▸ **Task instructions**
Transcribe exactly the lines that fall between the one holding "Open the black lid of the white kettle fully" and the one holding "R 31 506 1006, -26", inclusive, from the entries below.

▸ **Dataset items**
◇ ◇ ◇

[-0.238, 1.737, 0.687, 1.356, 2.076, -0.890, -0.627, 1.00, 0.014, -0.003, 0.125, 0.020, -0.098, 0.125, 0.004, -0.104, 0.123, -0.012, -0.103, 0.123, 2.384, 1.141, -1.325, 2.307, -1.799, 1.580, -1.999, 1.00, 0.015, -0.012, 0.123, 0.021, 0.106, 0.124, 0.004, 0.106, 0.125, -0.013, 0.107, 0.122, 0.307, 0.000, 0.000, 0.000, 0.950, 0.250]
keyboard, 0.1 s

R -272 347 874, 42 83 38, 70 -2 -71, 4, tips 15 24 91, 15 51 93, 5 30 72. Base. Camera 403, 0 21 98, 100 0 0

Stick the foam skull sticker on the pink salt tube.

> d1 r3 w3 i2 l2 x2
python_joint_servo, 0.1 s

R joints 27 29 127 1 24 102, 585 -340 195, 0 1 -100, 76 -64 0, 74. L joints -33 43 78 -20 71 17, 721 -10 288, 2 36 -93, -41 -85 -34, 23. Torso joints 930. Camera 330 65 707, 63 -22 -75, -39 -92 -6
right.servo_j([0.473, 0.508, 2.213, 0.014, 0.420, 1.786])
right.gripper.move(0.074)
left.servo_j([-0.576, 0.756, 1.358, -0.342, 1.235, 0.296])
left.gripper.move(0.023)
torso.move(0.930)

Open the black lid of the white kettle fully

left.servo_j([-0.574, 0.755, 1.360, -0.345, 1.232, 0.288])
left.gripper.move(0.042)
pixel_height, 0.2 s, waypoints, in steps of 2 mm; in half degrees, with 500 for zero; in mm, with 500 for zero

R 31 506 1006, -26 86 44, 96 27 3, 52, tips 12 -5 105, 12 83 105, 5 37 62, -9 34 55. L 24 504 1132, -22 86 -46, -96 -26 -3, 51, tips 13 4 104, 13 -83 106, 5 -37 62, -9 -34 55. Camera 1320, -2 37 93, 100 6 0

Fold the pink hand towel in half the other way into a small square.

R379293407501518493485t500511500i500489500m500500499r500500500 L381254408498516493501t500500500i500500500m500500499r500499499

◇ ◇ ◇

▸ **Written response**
Open the black lid of the white kettle fully

left.servo_j([-0.574, 0.755, 1.360, -0.345, 1.232, 0.288])
left.gripper.move(0.042)
pixel_height, 0.2 s, waypoints, in steps of 2 mm; in half degrees, with 500 for zero; in mm, with 500 for zero

R 31 506 1006, -26 86 44, 96 27 3, 52, tips 12 -5 105, 12 83 105, 5 37 62, -9 34 55. L 24 504 1132, -22 86 -46, -96 -26 -3, 51, tips 13 4 104, 13 -83 106, 5 -37 62, -9 -34 55. Camera 1320, -2 37 93, 100 6 0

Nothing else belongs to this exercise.